Meant to transition writing and reading model metrics from loki to mysql, currently has a writer implemented and the reader function is there but not attached to an endpoint.

TODO for this:

make sure the reader function works, and serves an endpoint
have the UI query that endpoint instead of loki
switch the python client to write to this (format was changed slightly to allow for debouncing so that we don't end up with too many http connections open at once for frequent logging jobs)

Unclear if this can be done as part of this PR, but: I have a dangling concern about authentication, where it isn't clear to me if tenantID will always be populated correctly in production, since our local setup just defaults to 0, making this hard to test locally. Either we need to find a way to test this locally or we won't know about that until we deploy it.

DO NOT MERGE

annanay25

Left an initial round of comments, nice work so far!

annanay25 · 2024-10-02T00:19:45Z

ai-training-api/model/model_metrics.go

+    StackID     uint64   `json:"stack_id" gorm:"not null;primaryKey"`
+    ProcessID   uuid.UUID `json:"process_id" gorm:"type:char(36);not null;primaryKey;foreignKey:ProcessID;references:ID"` // Foreign key
+    MetricName  string   `json:"metric_name" gorm:"size:32;not null;primaryKey"`
+    StepName    string   `json:"step_name" gorm:"size:32;not null;primaryKey"`


It's not entirely obvious what StepName is and why we need it. We should add comments explaining the fields.

Added a block comment is explaining this structure as a whole, because it seemed too interconnected to meaningfully do line-by-line. Hopefully it is clear enough

ai-training-api/model/model_metrics.go

ai-training-api/app/model_metrics_test.go

annanay25 · 2024-10-03T19:05:23Z

ai-training-api/model/model_metrics.go

+)
+
+type ModelMetrics struct {
+    StackID     uint64   `json:"stack_id" gorm:"not null;primaryKey"`


Can we use TenantID as that's the consistent key we are using in other structs? Or can we update the other structs to use StackID as a uint64?

I think I am fine doing it either way as long as it's consistent, I think uint64 (or really, any fixed-size field) gives us nicer performance so definitely sticking with that. Will push through something to swap everything to StackID later probably, it seems easier than having two different names for something that is always 1:1.

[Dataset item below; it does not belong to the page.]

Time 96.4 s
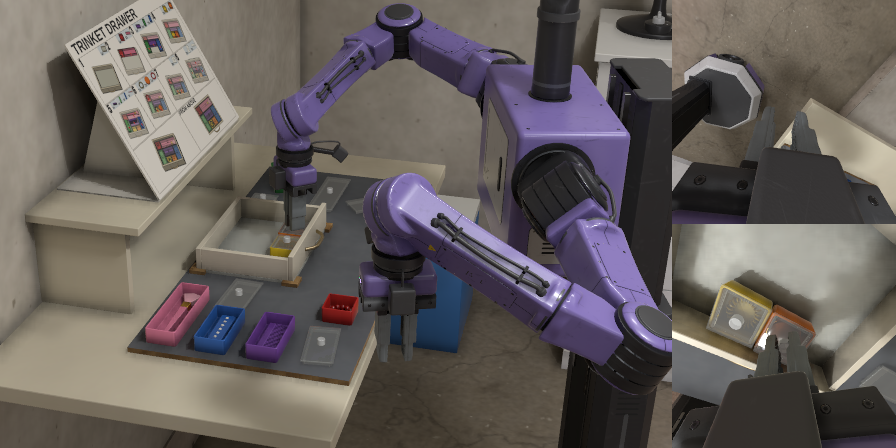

ai-training-api/app/model_metrics.go

annanay25 · 2024-10-03T19:11:09Z

ai-training-api/app/model_metrics.go

+// Incoming format is an array of these
+type ModelMetricsSeries struct {
+	MetricName string `json:"metric_name"`
+	StepName   string `json:"step_name"`
+	Points     []struct {
+		Step  uint32 `json:"step"`
+		Value json.Number `json:"value"`
+	} `json:"points"`
+}


Why are we storing metrics as individual rows (one row each for a step and value) in mySQL? Why not store an array like in this struct? Is it not performant? Curious if there was some benchmarking done to choose the former.

Agreed, it would also limit us from compressing the points in the future which could end up with a lot more disk and network usage. Do we ever not pull back all of the points at once?

Not 100% sure if it's more performant or not to store a bunch of points in one row. Generally the advice is one bit of data = one row and the sql engine is pretty optimized for it.

Right now we pull back all data at once, as a scaling concern we can also step through data and only grab every Nth point for some N and that shouldn't be a bad query pattern ... but it's hard to be sure until you try it.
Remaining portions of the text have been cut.